Contrary to popular belief that persons with autism need special care, they can be a productive part of the workforce, as well.
Uswaldo Parreñas, Autism Society Philippines (ASP) president, said during the Kapehan sa Dabaw on Jan. 20 that four adults with autism are currently working in different companies in Davao City under the Autism Works program.
Two are presently working in SM City Davao and two are in Save More in Bangkal.
Imelda Rendon, Rainbow Intervention Center for Autism Foundation Inc. (Ricafi) executive director, said adults with autism have been undergoing job coaching with them and other institutions to better prepare them to become productive members of society.
The Department of Education (DepEd) also has a free special program in public schools for children with special needs. High functioning persons with autism have a good memory and excellent at organizing things. They can encode and are able to communicate with people, as well.

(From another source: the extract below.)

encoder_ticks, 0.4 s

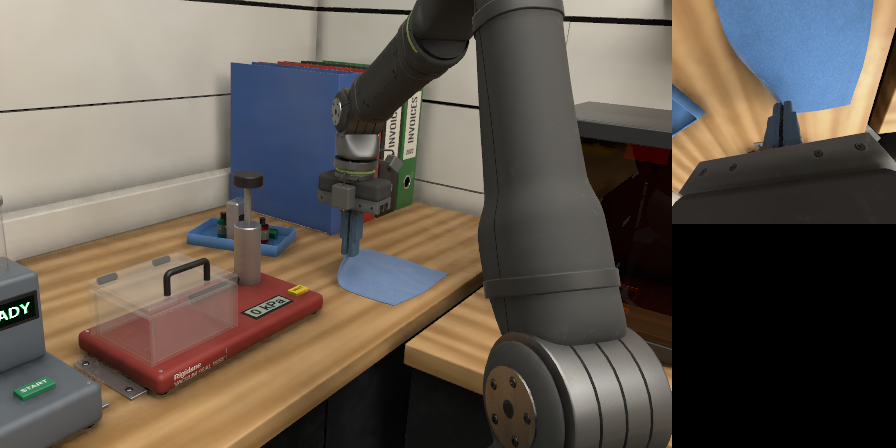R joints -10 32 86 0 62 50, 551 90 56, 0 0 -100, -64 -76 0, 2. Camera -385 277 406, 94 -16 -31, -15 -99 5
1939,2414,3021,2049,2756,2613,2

For now, local government units aren’t included yet in the Autism Works, but some government agencies, such as the Department of Social Welfare and Development, have committed to help the program succeed. For one, they agreed to hire persons with autism.
Negotiations with private companies such as H&M and Jollibee are in the works to increase the number of opportunities for persons with autism. Presently, they are discussing the accommodation of persons with autism. They are hoping that it will be done this year.

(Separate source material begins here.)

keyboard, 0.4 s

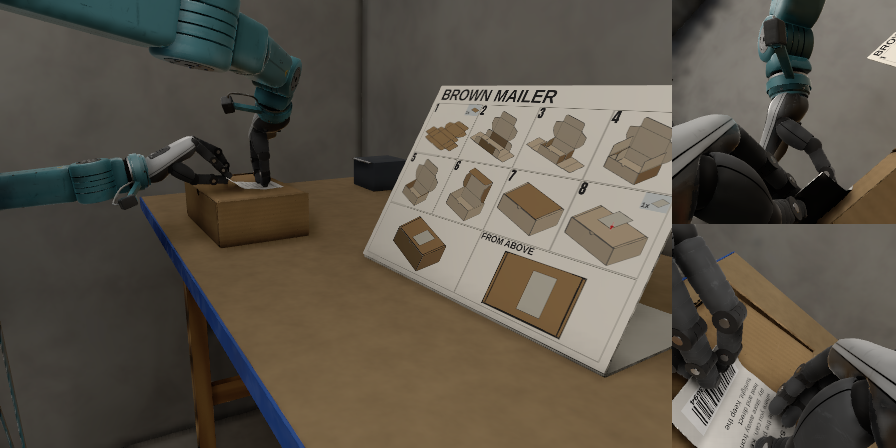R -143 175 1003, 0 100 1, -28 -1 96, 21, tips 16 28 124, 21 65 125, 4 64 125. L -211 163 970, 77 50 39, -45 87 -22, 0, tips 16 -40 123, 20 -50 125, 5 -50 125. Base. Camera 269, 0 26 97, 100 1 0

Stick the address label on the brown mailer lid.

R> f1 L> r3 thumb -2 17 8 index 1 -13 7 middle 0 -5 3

Along with that, the ASP celebrates the 24th Autism Consciousness Week, where there would be several activities during its culmination on Jan. 26, such as Angels Walk, and a program with a talent show that would showcase the abilities of these special children.
The event aims to increase awareness, understanding, and acceptance of persons with autism in order to make a better environment and for them to enjoy productive lives.
“We are here as parents. To give more awareness to our community, the accommodation, the appreciation, and the acceptance of our children,” said Febe Lybai Matthews, a member of the executive committee of the group.